Quando a gente falar no futuro sobre o ano de 2009, iremos nos lembrar dos movimentos de fusão e incorporação de marcas famosas brasileiras. Estamos vendo a Itaunização do Unibanco, com sua comunicação assumindo a cara do banco dos Setúbal. Agora iremos começar a ver uma outra transformação. A perdiguilização da Sadia.

Hoje foi anunciada a possível fusão das duas maiores empresa de alimento industrializado do Brasil. Juntas, elas deverão formar a terceira maior companhia de capital aberto do Brasil. Só que esse é o lado negocial da fusão.
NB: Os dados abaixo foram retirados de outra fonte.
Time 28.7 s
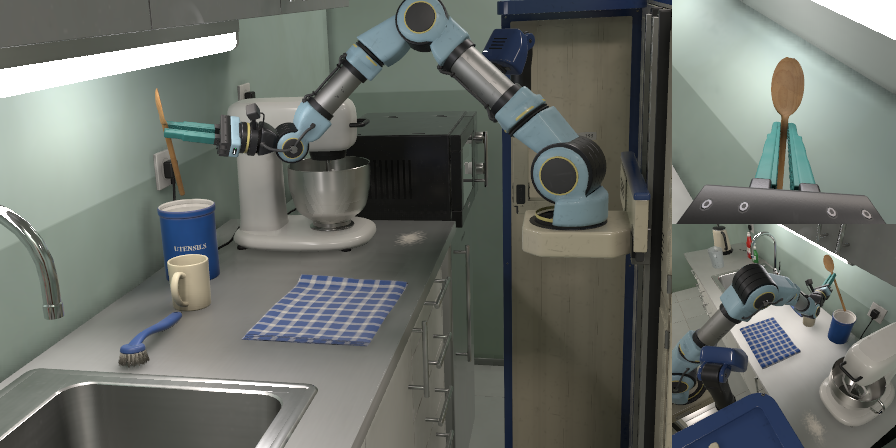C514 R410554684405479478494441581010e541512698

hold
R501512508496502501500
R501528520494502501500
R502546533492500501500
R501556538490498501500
Faltou discutir o lado branding da mesma.

Sadia e Perdigão anunciam fusão

Não tenha ilusões, a Perdigão vai mandar, como já mostra a decisão de quem será o presidente da nova empresa, o atual número um da Perdigão. Mas a marca Sadia é sabidamente mais valiosa do que a de sua compradora. Significa dizer que elas deverão continuar convivendo no ponto de vendas, se prevalecer a lógica de mercado. No entanto, se no curto prazo as coisas não devem mudar, não podemos garantir o mesmo no médio ou longo prazo.
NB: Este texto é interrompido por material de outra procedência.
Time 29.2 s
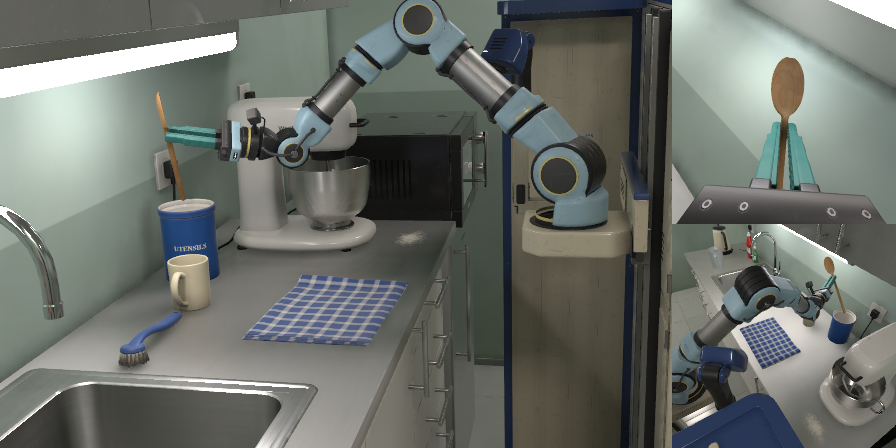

Veja a estratégia da Inbev. A Cervejaria Brahma comprou a Antarctica, formando a Ambev, e passando a ter no seu plantel as três principais marcas de cerveja brasileira. Primeiramente ela transformou a Antarctica em seu produto de combate, colocando seu preço no mesmo nível que Kaiser e outras pequenas cervejas. Liberou, dessa forma, a Skol e a Brahma para serem marcas mais premium, com um preço um pouco superior. Depois a posicionou como a marca dos tomadores “profissionais” de cerveja, através do “a boa”. Um ótimo posicionamento, pois não se choca com o da Skol, a cerveja que “desce redondo” e cria um nicho muito claro. O que eles não esperavam é que, com isso, a Brahma acabasse ficando apertada entre os dois posicionamentos e precisasse se reposicionar, através da nova tentativa, a do “sou brahmeiro”.

Sadia e Perdigão devem seguir um caminho parecido, com a solução das atuais sobreposições de linha de produtos. Não dá para ter eternamente duas linhas de pizza, duas de presunto, duas de produtos congelados, etc, a não ser que se consiga posicioná-las tão claramente que o consumidor de uma seja um pouco diferente do consumidor da outra. Dessa forma, evitaria-se uma canabalização indesejada entre elas nos pontos de vendas.
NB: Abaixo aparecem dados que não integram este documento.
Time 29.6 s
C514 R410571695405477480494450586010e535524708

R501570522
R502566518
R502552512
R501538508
Como já disse anteriormente, este ano será um aula para quem se interessa pelo assunto marca. Minha sugestão é que possamos assistir as mudanças sentados, bebendo uma cerveja e beliscando um presunto. De preferência, uma Skol com Sadia.

quarta-feira, 13 de maio de 2009

Viral da Samsung: Como a publicidade será um dia II

Postei ontem sobre a campanha viral da Samsung, dizendo que, diferentemente de outros profissionais de marketing do mercado, acredito que exista sim uma técnica que permita prever a possibilidade de viralização de um vídeo na internet.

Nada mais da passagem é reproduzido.